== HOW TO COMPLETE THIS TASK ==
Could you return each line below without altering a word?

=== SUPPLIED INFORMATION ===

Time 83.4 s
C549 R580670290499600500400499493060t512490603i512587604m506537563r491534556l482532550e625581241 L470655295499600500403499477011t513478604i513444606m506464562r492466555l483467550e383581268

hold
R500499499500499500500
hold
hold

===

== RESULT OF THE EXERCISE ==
Time 83.4 s
C549 R580670290499600500400499493060t512490603i512587604m506537563r491534556l482532550e625581241 L470655295499600500403499477011t513478604i513444606m506464562r492466555l483467550e383581268

hold
R500499499500499500500
hold
hold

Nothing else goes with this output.